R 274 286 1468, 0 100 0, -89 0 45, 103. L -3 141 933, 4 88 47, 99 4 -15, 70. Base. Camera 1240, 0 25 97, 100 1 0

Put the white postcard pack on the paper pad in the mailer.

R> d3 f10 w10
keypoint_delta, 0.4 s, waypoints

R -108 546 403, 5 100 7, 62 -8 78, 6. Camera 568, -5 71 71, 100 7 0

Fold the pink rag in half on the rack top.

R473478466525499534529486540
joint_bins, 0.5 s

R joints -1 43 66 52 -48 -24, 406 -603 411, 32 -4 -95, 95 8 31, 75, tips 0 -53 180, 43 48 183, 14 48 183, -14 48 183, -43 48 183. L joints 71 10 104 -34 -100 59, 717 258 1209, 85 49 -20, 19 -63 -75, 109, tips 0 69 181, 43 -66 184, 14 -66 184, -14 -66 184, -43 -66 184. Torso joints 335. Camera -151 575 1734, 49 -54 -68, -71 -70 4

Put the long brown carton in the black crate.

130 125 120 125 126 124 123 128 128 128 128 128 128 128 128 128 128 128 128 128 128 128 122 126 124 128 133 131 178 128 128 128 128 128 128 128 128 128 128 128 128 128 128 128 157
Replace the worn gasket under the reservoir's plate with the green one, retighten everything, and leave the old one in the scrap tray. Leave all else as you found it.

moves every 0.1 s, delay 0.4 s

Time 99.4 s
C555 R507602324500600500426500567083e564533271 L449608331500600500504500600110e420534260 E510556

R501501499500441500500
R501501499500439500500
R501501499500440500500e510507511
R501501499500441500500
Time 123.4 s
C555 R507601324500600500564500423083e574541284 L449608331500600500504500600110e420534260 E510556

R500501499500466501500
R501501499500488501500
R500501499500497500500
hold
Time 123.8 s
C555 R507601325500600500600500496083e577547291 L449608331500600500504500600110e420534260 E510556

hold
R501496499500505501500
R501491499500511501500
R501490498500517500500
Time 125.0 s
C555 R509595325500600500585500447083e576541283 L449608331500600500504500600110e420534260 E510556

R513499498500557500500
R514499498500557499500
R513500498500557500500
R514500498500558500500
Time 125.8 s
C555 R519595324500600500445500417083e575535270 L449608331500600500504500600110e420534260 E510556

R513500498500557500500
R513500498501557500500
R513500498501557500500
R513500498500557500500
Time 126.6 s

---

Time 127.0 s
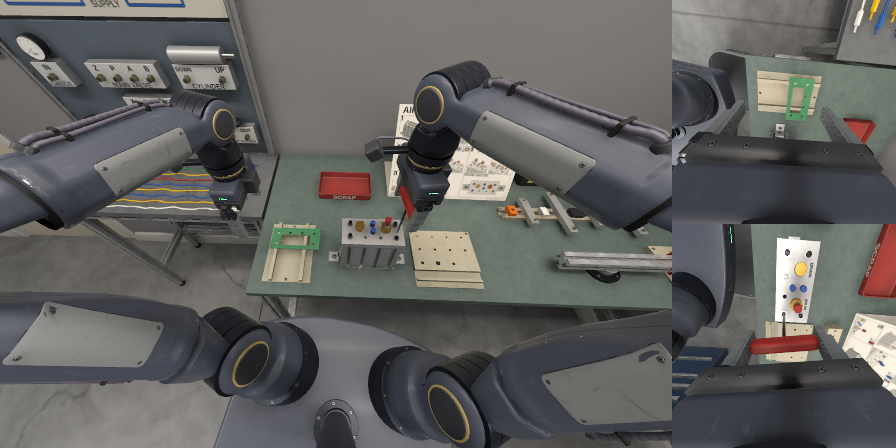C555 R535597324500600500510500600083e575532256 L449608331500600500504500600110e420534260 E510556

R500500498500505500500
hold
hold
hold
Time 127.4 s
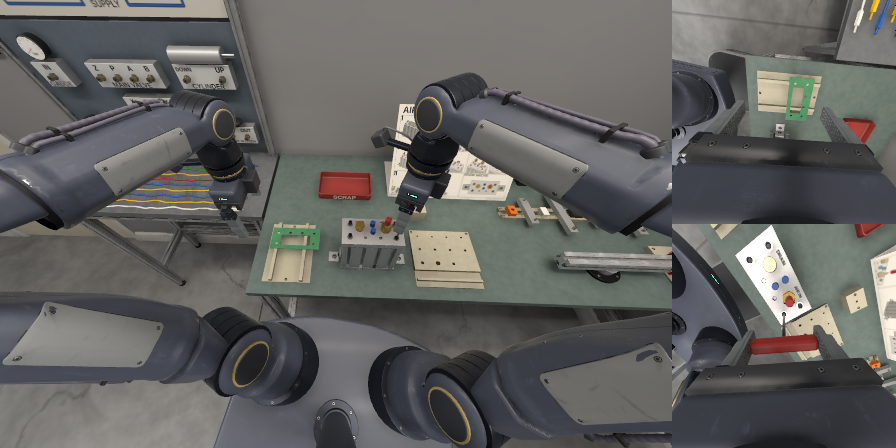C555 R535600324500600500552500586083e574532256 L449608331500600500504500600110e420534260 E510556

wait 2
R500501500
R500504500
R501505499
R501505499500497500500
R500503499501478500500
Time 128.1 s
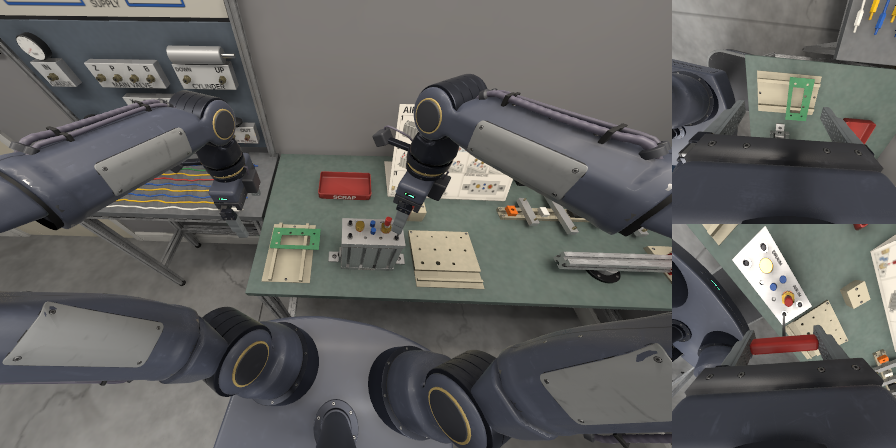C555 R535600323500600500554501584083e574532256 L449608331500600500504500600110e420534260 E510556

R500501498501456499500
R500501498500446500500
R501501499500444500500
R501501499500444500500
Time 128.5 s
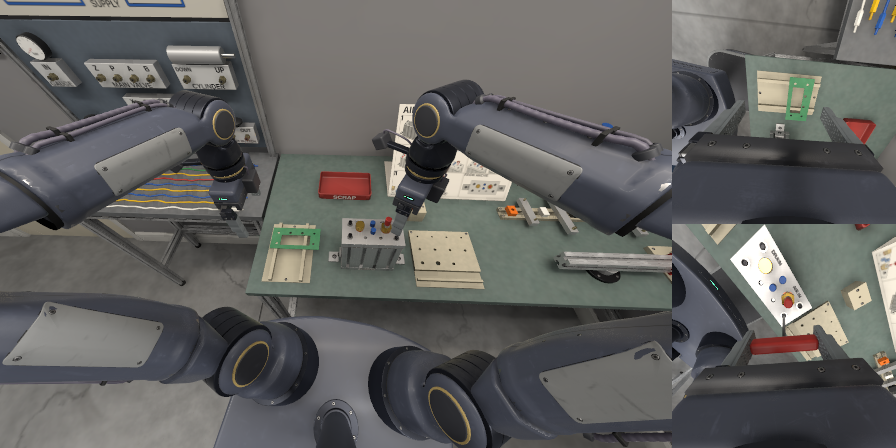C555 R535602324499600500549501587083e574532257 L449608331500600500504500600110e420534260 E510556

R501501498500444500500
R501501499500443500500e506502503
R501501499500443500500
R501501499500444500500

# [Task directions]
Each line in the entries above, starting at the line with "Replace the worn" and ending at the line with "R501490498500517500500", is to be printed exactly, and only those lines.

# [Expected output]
Replace the worn gasket under the reservoir's plate with the green one, retighten everything, and leave the old one in the scrap tray. Leave all else as you found it.

moves every 0.1 s, delay 0.4 s

Time 99.4 s
C555 R507602324500600500426500567083e564533271 L449608331500600500504500600110e420534260 E510556

R501501499500441500500
R501501499500439500500
R501501499500440500500e510507511
R501501499500441500500
Time 123.4 s
C555 R507601324500600500564500423083e574541284 L449608331500600500504500600110e420534260 E510556

R500501499500466501500
R501501499500488501500
R500501499500497500500
hold
Time 123.8 s
C555 R507601325500600500600500496083e577547291 L449608331500600500504500600110e420534260 E510556

hold
R501496499500505501500
R501491499500511501500
R501490498500517500500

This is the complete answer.